Je suivis M. Goethe et l'engageai à venir dîner chez moi. En rentrant, j'écrivis cette première conversation, et pendant le dîner, je m'assurai par les différentes questions que je lui fis, que telle que je l'écris ici, elle est parfaitement exacte. En sortant de table, M. Goethe se rendit au spectacle; je mettais de l'intérêt à ce qu'il fût près du théâtre et cela était assez difficile, parce que les têtes couronnées occupaient sur des fauteuils le premier rang; les princes héréditaires pressés sur des chaises, remplissaient le second; et toutes les banquettes qui étaient derrière eux étaient couvertes de ministres et de princes médiatisés. Je confiai donc M. Goethe à Dazincourt qui, sans blesser aucune convenance trouva le moyen de le bien placer.
Le choix des pièces de ces spectacles d'Erfurt avait été fait avec un grand soin et beaucoup d'art. Tous les sujets étaient pris dans les temps héroïques ou dans les grands événements de l'histoire. La pensée de Napoléon en faisant paraître les temps héroïques sur la scène, avait été de dépayser toute cette ancienne noblesse allemande au milieu de laquelle il était, et de la transporter par l'imagination dans d'autres régions, où passaient sous ses yeux des hommes grands par eux-mêmes, fabuleux par leurs actions, créateurs de leur race et prétendant tirer leur origine des dieux.
Dans les pièces tirées de l'histoire dont il avait ordonné la représentation, la politique de quelque principal personnage rappelait toujours des circonstances analogues qui se présentaient journellement, depuis qu'il avait apparu, lui, sur le théâtre du monde; et cela devenait le sujet d'une foule de flatteuses applications. La haine de Mithridate contre les Romains rappelait la haine de Napoléon contre l'Angleterre, et à ces vers:
Ne vous figurez pas que de cette contrée, Par d'éternels remparts, Rome soit séparée; Je sais tous les chemins par où je dois passer, Et si la mort bientôt ne vient me traverser, etc[554].
[554] _Mithridate_, acte III, scène I.
On répétait autour de lui à voix basse: «Oui, il sait tous les chemins par où il faut passer; qu'on y prenne garde, oui, il les connaît tous.»

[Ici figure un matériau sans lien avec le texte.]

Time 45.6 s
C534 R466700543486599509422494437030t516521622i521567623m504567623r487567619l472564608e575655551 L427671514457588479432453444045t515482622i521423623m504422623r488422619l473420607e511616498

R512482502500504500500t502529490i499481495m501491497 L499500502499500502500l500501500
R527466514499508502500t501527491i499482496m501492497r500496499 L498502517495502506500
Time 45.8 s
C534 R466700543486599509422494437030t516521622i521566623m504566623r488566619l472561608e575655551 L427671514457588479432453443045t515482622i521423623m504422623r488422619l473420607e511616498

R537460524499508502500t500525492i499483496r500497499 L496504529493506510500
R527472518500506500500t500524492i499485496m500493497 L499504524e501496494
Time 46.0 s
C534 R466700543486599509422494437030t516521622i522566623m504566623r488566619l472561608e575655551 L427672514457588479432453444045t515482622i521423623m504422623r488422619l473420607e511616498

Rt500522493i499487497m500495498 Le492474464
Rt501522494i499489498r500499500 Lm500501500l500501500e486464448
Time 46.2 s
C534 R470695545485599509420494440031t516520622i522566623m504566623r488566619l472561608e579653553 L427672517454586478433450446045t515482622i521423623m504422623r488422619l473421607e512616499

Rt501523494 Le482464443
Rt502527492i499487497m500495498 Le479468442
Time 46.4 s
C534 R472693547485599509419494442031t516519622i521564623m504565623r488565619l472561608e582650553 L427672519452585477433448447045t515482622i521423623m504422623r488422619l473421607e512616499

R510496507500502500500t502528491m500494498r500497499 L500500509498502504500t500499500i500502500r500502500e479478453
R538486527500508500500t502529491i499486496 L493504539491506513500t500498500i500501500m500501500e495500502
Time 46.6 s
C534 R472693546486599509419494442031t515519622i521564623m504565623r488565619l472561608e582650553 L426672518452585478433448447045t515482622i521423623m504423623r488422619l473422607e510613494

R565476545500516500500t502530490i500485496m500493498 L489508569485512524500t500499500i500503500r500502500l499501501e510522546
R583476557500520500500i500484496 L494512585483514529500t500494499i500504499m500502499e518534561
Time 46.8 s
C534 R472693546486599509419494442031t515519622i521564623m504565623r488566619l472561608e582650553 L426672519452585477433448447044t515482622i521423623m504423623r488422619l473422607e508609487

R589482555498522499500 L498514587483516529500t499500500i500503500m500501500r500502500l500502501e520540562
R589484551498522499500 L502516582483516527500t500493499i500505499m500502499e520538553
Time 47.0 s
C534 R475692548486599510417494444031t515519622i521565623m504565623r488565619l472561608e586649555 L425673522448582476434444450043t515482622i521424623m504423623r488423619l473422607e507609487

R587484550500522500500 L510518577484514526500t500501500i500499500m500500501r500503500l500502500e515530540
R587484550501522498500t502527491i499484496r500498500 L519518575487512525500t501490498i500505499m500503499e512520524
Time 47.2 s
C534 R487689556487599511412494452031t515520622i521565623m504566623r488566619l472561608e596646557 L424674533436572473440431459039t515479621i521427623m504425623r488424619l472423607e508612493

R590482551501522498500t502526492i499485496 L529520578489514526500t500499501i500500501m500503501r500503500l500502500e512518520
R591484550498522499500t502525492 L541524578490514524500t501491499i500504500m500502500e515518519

Les idées d'immortalité, de gloire, de valeur, de fatalité, qui, dans _Iphigénie_ reviennent continuellement, ou comme idée principale, ou comme idée accessoire, servaient sa pensée dominante qui était d'étonner sans cesse ceux qui l'approchaient.
Talma avait reçu l'ordre de prononcer doucement cette belle tirade:
L'honneur parle, il suffit, ce sont là nos oracles. Les dieux sont de nos jours les maîtres souverains, Mais, seigneur, notre gloire est dans nos propres mains, Pourquoi nous tourmenter de leurs ordres suprêmes? Ne songeons qu'à nous rendre immortels comme eux-mêmes, Et laissant faire au sort, courons où la valeur Nous promet un destin aussi grand que le leur, etc[555].
[555] _Iphigénie_, acte I, scène II.